Он сидел за столом вместе со всеми, но к еде не притронулся. В тот день он не ел совсем, да и с каждым днем ел все меньше. Он знал, они любят, чтобы он был рядом, разделял с ними заботливо приготовленные кушанья, пробовал все, чтобы их порадовать: овсяные хлопья, пшеницу и чечевицу. Еда нужна для жизни. Но его тело в пище словно и не нуждалось. Оно будто становилось прозрачным. Иногда за едой он с ними беседовал. Рассказывал, как манихеи почитают частицы света, заключенные в семенах и яблоках. Говорил им о духе, заточенном в плоти, который можно выпустить на свет, обуздав и умалив плоть. Он знал, что стоит начать говорить, как сам воздух в комнате замирает и тяжелеет от их внимания – так сила сосредоточивается вокруг громоотвода перед раскатом грома. Он вглядывался в поднятые лица, и они лучились мягким светом, бледно-золотым теплом. Но и темные провалы глаз, и разверстые рты с влажным блеском зубов засасывали его, поглощали его тело света, как пламя пожирает свечу.
Они пожирали его, а он был достаточно начитан в богословии и понимал, что кроется за этим образом. Во время всех этих трапез Гидеон по-прежнему торжественно преломлял хлеб и разносил сложенные в корзине теплые и ароматные корки и мякиши. Если его пожрут, станет ли он светом или ничем или распадется на частицы световой энергии? Не бог, но тварь: он не понимал своей природы, но знал, что она не такая, как ему внушали. О том, кто он, знал Сизигий, но он давно не являлся. Зато явилась эта недоегипетская мумия. На хлебе Гидеона он видел кровь. Никому из них о крови он не говорил. Как и пламя его гнева, ее нужно было скрывать, пока она не вырвется наружу и не утопит все вокруг.
Они опустошали его, высасывали его существо, оставляя ледяную шелуху, носящуюся среди света.

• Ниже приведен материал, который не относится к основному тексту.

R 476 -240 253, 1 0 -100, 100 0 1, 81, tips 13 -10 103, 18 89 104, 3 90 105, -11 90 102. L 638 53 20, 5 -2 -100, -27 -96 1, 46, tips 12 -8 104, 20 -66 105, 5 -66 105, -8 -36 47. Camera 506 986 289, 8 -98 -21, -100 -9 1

Почти всю ночь напролет, во тьме, он бродил. Обходился не только без еды, но и без сна. Он молился, если это можно назвать молитвой, подняв белоснежную голову и бледное лицо, когда бродил по темным пастбищам, в свете бледных звезд и белой луны. В полнолуние ходилось больше и быстрее. Он не верил, что свет льется полными ведрами в колодец Луны, ибо кое-что знал, хотя и не очень много, о планетах, звездах и космосе современной науки. Он знал, что Луна движет непомерной массой океанов по скалистой сфере планеты, на которой он стоял, знал о ее расплавленном ядре, но знал и что бледный свет тянет его, вытягивает из него жизнь. Он знал, что тело нуждается во сне, как и в пище, и знал, что его собственное тело бунтует, пытается отказаться от того и другого. Холодная энергия поступала в него из других мест. Его внутреннее пламя сжималось до булавочной головки, как трепещущий огонек на фитиле почти пустой зажигалки. Он чувствовал, что его собственная кровь течет, как топливо в зажигалке, и знал, что состоит она из красных телец и белых, и мысленным взором видел, как его вены становятся прозрачными, а опасный красный цвет превращается в белый, бледные семена света гасят кроваво-красный цвет, который пытается их поглотить, утекая, капля по капле, из кровеносной системы в непорочный воздух. После прогулок он дремал, чутко, как кошка. Устав телом, он не видел снов: сны он не любил.